Creative Submissions

Dancing with my Eyes: A Poem

Painting by Claude Monet with referenced frame. Photo Submitted by author.
Written by: Omaris Zunilda Zamora
Author’s note: This is one of my personal poems which reflects on the generational relationships of mothers and daughters in working class Dominican migrant families. The poem is reflective of my relationship with my mother and the constant search for guidance and attention in the midst of my own mother seeking guidance. The poem seeks to create a space of intimacy where the narrator is caught in between search for guidance and the struggles of her mother who works at frame factory. I hope that readers can sense the way in which as daughters we seek this guidance from our mothers, but they are caught up sometimes in making sacrifices for us, so much so that it sacrifices the relationship that we could have had. At some point in my life, recently, I realized that my own mother had sacrificed our intimacy and the relationship I wish we could have had, for me and my brother’s everyday survival.

 

Dancing with my Eyes

I look around and …
I don’t know where I am anymore
I think I’ve lost my way trying to
find my way.

I’ve danced my way through
looking, wandering, feeling my
eyes fixed, feeling cold

I’m asking about you grandma
“Abuela Negra, ¿qué tú miras?”
“‘Toy bailando.” She says while shifting her blind eyes from side to side

“Bailando con mis ojo’”
I look at her glassy eyes and
I see you momma
I’m dancing in your eyes momma
Look at me momma…

I hear you momma:
“Don trost no body”
“Un merengue siempre te hace sentir mejor
…ponte a bailar”
“I fil so lost in da warl”

I hang up the phone
I can’t see you, but I feel you
working, working
working, working, working, working,
working, working

Fixed frames fabricating dreams
watching novelas, factory fantasies
But what happened to me?

I’m fabricated, framed, formulated
perm-e-ated
into-xi-ca-ted
cause you said I’d be prettier if I lost half myself
here and there

But I’ve lost me, then found you,
and now you’re lost?
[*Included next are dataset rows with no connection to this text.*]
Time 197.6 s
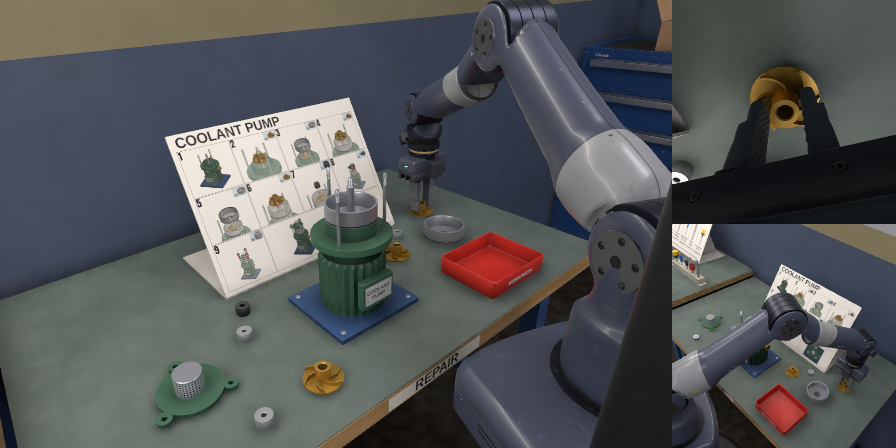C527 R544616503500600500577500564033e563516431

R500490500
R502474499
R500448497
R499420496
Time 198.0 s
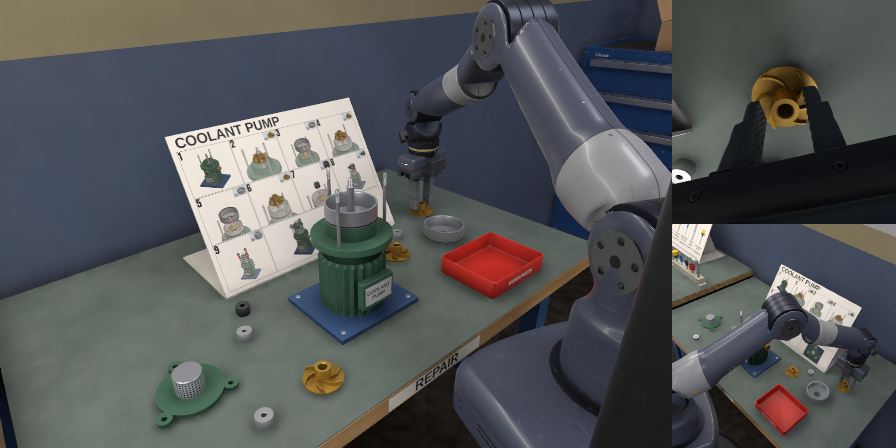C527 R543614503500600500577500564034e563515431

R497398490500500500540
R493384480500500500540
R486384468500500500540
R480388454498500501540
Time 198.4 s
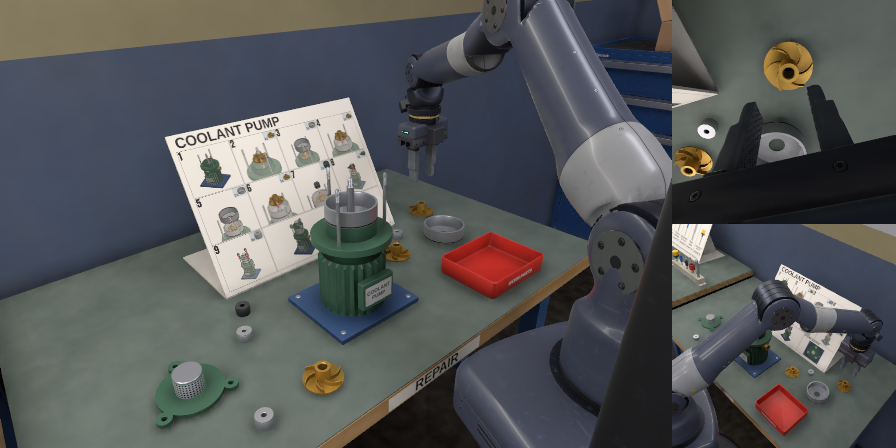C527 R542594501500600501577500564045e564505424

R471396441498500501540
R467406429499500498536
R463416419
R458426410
Looking to me
to find you?
I’m feeling for you momma,
extending my arms in the dark still looking for you
Using my body to feel through the dark for you
writing on the walls of my body to give energy to you
write my body into light to find

your eyes
fixated on factory fantasies

And it’s in that moment during our trip to see the rest of the world

in the art-filled room of the Louvre

that I truly see her

find her,
hear her,
breathing
My eyes are captured by the painting—a classic Monet piece
But her eyes are fixed on the frame her hands once made.

 

Omaris Zunilda Zamora is an Afro-Dominican feminist scholar born and raised in Chicago. She is the daughter of an immigrant Dominican mother from Bonao, Dominican Republic–a place where she spent her summers and continues to maintain connections with. Zamora’s creative writing and scholarly writing both engage with the experiences of transnational Dominican women, black womanhood, and AfroLatinidad. She is currently a Doctoral candidate of the University of Texas at Austin, but resides in Brooklyn, New York.